03Which is safer — PLRX or GILD or IDYA?
By beta (market sensitivity over 5 years), Gilead Sciences, Inc.
(GILD) is the lower-risk stock at 0. 54β versus IDEAYA Biosciences, Inc. 's 1. 25β — meaning IDYA is approximately 130% more volatile than GILD relative to the S&P 500. On balance sheet safety, IDEAYA Biosciences, Inc. (IDYA) carries a lower debt/equity ratio of 3% versus 109% for Gilead Sciences, Inc. — giving it more financial flexibility in a downturn.
04Which is growing faster — PLRX or GILD or IDYA?
By revenue growth (latest reported year), IDEAYA Biosciences, Inc.
(IDYA) is pulling ahead at 30. 2% versus 2. 4% for Gilead Sciences, Inc. (GILD). On earnings-per-share growth, the picture is similar: Gilead Sciences, Inc. grew EPS 1684% year-over-year, compared to 30. 0% for Pliant Therapeutics, Inc.. Over a 3-year CAGR, IDYA leads at 62. 5% annualised revenue growth. Higher growth typically commands a higher valuation multiple — check whether the premium P/E or P/S is justified by the growth rate using the PEG ratio.
05Which has better profit margins — PLRX or GILD or IDYA?
Gilead Sciences, Inc.
(GILD) is the more profitable company, earning 28. 9% net margin versus -52. 0% for IDEAYA Biosciences, Inc. — meaning it keeps 28. 9% of every revenue dollar as bottom-line profit. Operating margin tells a similar story: GILD leads at 39. 7% versus -72. 8% for IDYA. At the gross margin level — before operating expenses — IDYA leads at 97. 9%, reflecting greater pricing power or product mix advantage. Stronger margins indicate durable pricing power, lower cost of revenue, or higher mix of software/services. They are one of the clearest signs of business quality.

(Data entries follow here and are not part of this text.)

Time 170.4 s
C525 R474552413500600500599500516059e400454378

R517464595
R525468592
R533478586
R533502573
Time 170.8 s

06Which pays a better dividend — PLRX or GILD or IDYA?
In this comparison, GILD (2.
5% yield) pays a dividend. PLRX, IDYA do not pay a meaningful dividend and should not be held primarily for income.
07Is PLRX or GILD or IDYA better for a retirement portfolio?

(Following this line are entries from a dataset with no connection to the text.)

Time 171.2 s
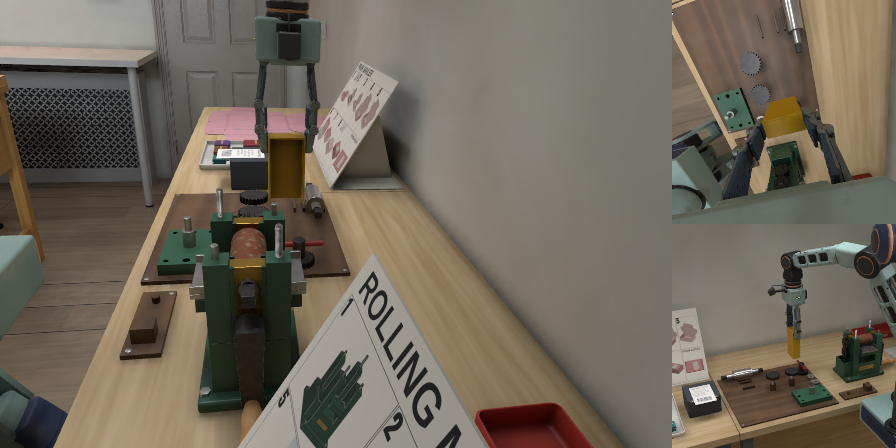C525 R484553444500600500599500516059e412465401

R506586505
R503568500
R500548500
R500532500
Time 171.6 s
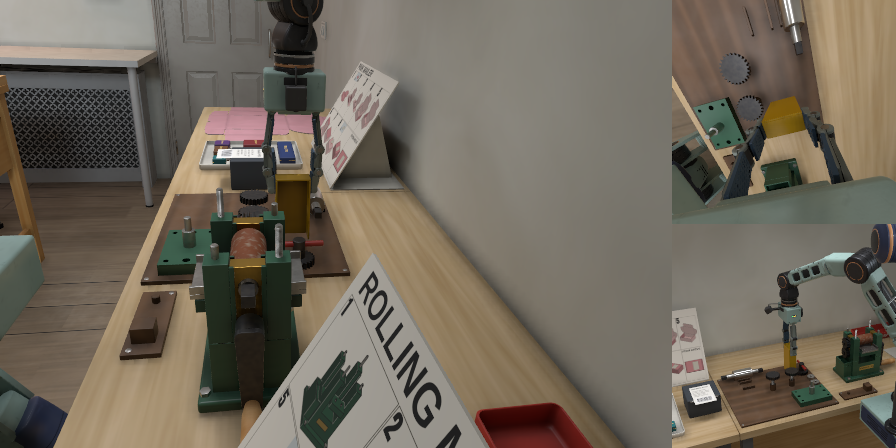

For long-horizon retirement investors, Gilead Sciences, Inc.
(GILD) is the stronger choice — it scores higher on the combination of lower volatility, dividend reliability, and long-term compounding (low volatility (β 0. 54), 2. 5% yield). Both have compounded well over 10 years (GILD: +81. 5%, PLRX: -94. 7%), confirming both are viable long-term holds — but the lower-volatility option typically results in less emotional selling during corrections. Retirement portfolios generally favour predictability over maximum returns. Consult a financial advisor before making allocation decisions.

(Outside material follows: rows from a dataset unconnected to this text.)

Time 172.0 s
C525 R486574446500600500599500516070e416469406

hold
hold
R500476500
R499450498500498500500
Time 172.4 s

08What are the main differences between PLRX and GILD and IDYA?
Both stocks operate in the Healthcare sector, making this a peer-level intra-sector comparison — the same macro tailwinds and headwinds will affect both.
In terms of investment character: PLRX is a small-cap quality compounder stock; GILD is a mid-cap quality compounder stock; IDYA is a small-cap high-growth stock. GILD pays a dividend while PLRX, IDYA do not, making them suitable for different income and tax situations. These fundamental differences mean investors should not choose between them on a single metric — the "better stock" depends entirely on which of these characteristics aligns with your investment strategy.